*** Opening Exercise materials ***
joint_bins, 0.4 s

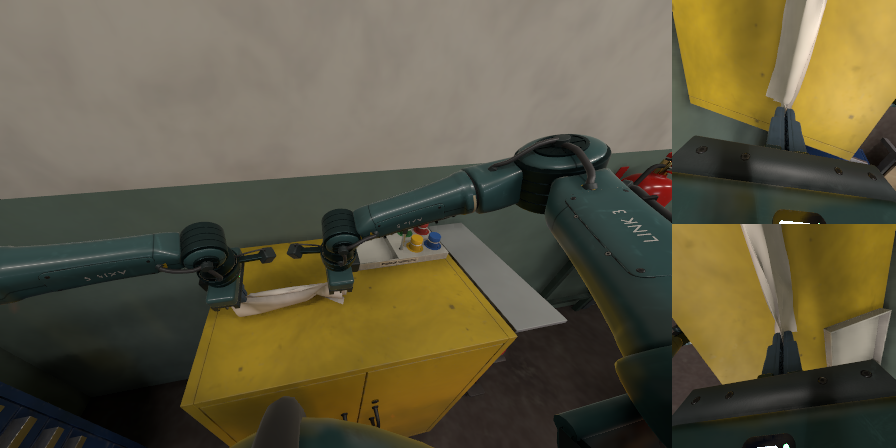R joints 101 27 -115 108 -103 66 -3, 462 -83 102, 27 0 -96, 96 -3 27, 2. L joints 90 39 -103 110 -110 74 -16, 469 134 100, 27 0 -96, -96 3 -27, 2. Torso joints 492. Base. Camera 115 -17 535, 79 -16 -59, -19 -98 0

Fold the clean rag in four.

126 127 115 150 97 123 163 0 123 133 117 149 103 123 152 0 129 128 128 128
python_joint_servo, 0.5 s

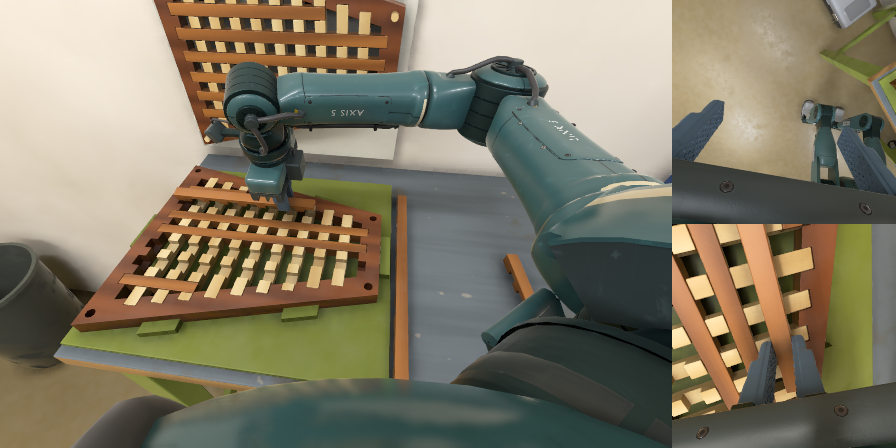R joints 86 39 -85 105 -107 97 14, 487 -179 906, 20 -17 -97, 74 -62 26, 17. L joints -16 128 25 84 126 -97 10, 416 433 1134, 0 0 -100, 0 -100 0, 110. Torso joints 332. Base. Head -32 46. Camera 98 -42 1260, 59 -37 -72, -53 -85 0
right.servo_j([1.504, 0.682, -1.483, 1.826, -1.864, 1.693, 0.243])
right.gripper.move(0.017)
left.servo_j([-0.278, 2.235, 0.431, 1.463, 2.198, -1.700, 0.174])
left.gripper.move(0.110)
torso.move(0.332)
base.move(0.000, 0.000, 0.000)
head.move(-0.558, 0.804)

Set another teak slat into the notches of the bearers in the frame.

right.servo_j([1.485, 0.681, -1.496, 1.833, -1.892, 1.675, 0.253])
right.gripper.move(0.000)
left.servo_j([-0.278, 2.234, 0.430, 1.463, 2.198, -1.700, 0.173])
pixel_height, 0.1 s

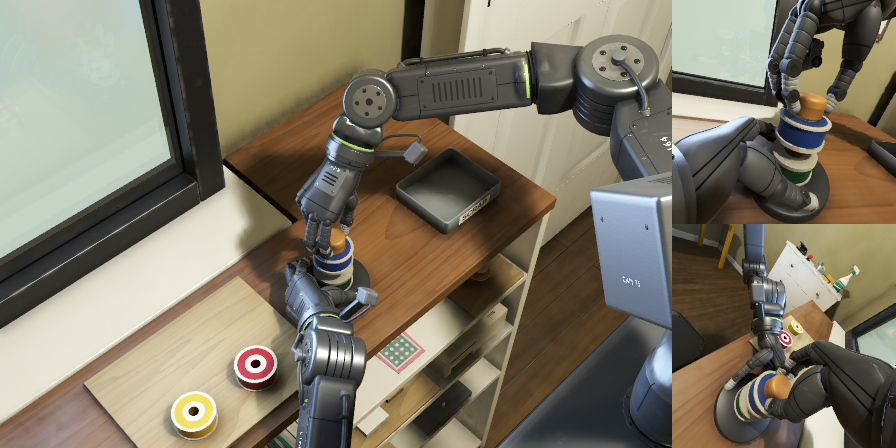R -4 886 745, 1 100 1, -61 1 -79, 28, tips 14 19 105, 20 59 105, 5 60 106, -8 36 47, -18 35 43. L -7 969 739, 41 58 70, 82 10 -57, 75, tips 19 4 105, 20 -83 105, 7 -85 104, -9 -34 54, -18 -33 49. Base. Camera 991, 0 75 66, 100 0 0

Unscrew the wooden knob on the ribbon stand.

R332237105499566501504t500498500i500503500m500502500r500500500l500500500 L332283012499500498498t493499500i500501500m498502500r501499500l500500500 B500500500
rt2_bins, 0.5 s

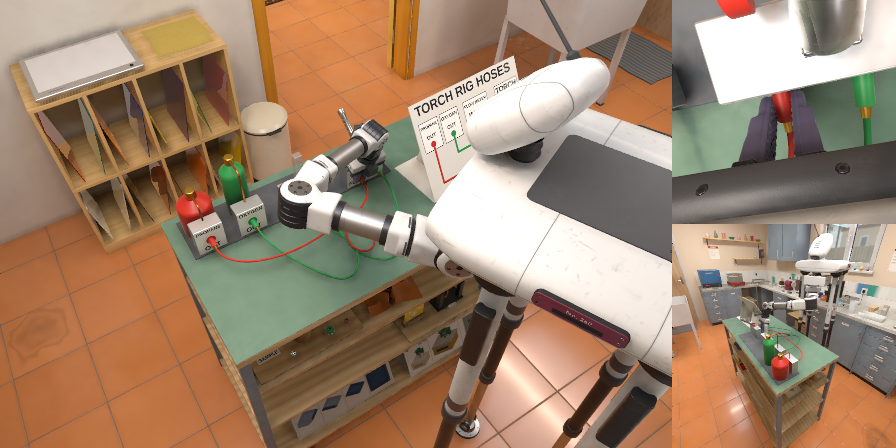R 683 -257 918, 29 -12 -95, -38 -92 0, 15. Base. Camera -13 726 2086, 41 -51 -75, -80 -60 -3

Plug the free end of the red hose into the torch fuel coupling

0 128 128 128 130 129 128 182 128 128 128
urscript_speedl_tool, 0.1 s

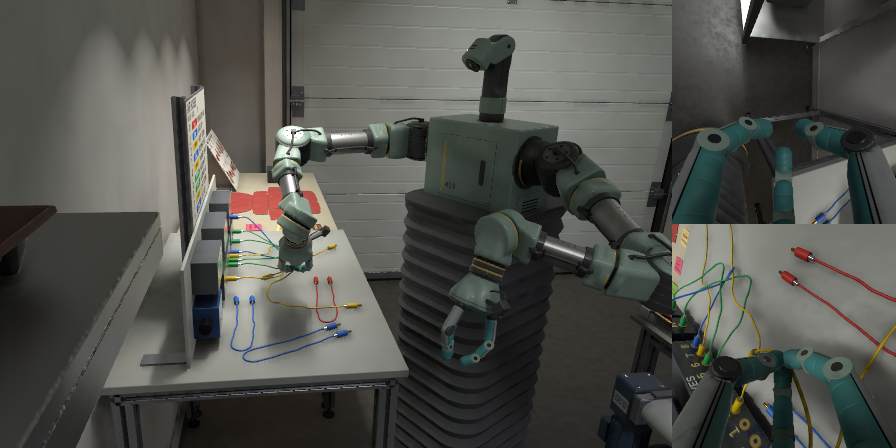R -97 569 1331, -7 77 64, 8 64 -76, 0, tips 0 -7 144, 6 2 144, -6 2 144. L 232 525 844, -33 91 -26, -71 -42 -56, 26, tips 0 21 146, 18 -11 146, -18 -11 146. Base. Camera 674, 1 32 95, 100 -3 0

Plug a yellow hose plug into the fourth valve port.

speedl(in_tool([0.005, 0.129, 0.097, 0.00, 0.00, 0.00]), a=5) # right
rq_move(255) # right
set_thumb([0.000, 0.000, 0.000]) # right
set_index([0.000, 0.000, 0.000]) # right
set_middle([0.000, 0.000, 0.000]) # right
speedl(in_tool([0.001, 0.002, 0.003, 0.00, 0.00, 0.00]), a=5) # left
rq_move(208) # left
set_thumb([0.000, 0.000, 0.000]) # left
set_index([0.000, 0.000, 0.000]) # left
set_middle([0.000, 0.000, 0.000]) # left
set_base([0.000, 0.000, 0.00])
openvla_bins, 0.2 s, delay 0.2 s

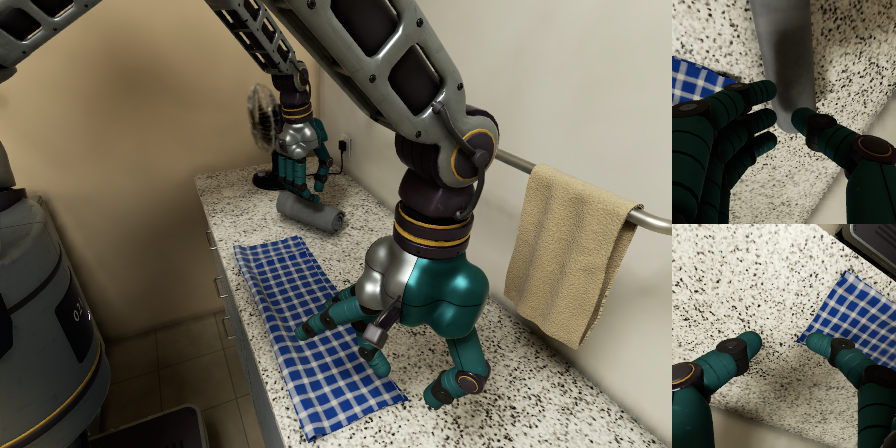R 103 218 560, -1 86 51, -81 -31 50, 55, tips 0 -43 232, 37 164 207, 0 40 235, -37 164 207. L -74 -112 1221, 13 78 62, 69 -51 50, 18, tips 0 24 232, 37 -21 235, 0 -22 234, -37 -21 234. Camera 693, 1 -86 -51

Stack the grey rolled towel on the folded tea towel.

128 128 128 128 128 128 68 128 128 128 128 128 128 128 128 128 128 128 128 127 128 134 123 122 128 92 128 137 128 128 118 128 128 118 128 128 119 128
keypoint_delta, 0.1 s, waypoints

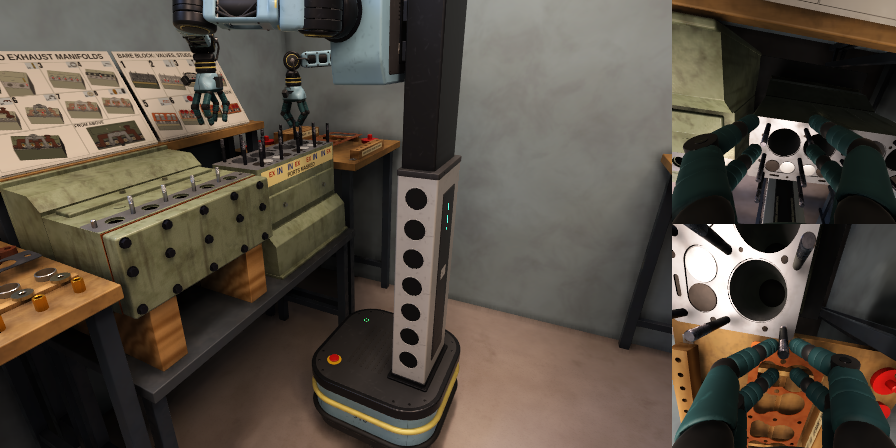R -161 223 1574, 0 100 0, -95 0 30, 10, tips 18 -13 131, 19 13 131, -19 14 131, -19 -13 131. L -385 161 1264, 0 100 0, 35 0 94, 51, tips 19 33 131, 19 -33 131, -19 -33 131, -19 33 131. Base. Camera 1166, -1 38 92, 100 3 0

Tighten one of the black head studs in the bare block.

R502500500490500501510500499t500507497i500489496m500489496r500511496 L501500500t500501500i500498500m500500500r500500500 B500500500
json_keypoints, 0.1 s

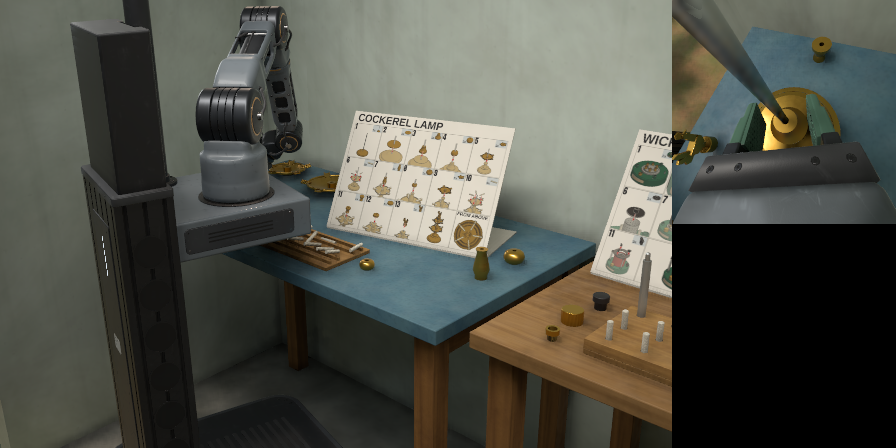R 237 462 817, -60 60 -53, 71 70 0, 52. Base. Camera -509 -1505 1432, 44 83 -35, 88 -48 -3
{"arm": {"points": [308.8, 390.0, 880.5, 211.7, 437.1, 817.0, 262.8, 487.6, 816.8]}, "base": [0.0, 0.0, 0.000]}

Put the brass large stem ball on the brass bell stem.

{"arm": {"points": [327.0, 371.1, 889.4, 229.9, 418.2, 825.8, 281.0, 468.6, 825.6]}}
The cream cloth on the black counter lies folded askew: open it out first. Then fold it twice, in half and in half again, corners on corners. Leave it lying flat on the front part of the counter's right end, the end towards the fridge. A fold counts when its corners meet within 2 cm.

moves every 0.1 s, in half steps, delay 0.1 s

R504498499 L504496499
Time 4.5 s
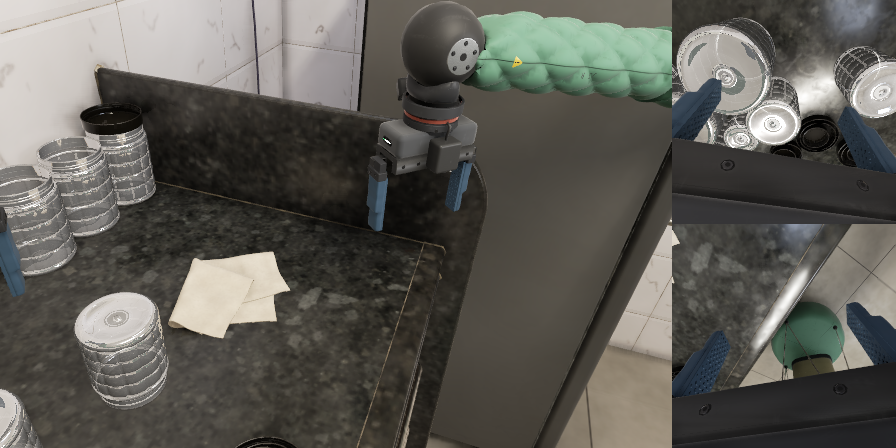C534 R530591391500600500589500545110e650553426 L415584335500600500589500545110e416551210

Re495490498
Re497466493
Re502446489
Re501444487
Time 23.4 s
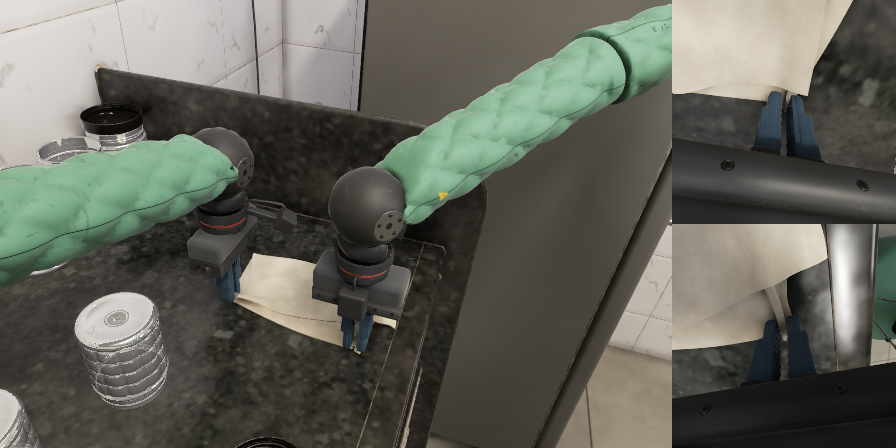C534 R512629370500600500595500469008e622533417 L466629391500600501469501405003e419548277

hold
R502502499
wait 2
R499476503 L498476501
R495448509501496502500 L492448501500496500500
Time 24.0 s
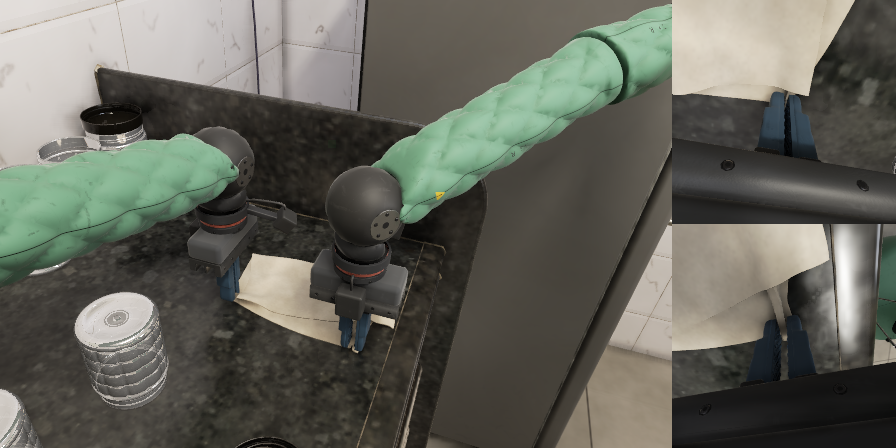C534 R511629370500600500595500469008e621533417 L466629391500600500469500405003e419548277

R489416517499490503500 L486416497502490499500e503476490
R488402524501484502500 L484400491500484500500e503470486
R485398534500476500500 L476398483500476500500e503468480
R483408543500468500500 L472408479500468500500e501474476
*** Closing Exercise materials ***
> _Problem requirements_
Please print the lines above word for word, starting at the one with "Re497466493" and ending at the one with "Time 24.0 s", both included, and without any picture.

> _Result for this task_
Re497466493
Re502446489
Re501444487
Time 23.4 s
C534 R512629370500600500595500469008e622533417 L466629391500600501469501405003e419548277

hold
R502502499
wait 2
R499476503 L498476501
R495448509501496502500 L492448501500496500500
Time 24.0 s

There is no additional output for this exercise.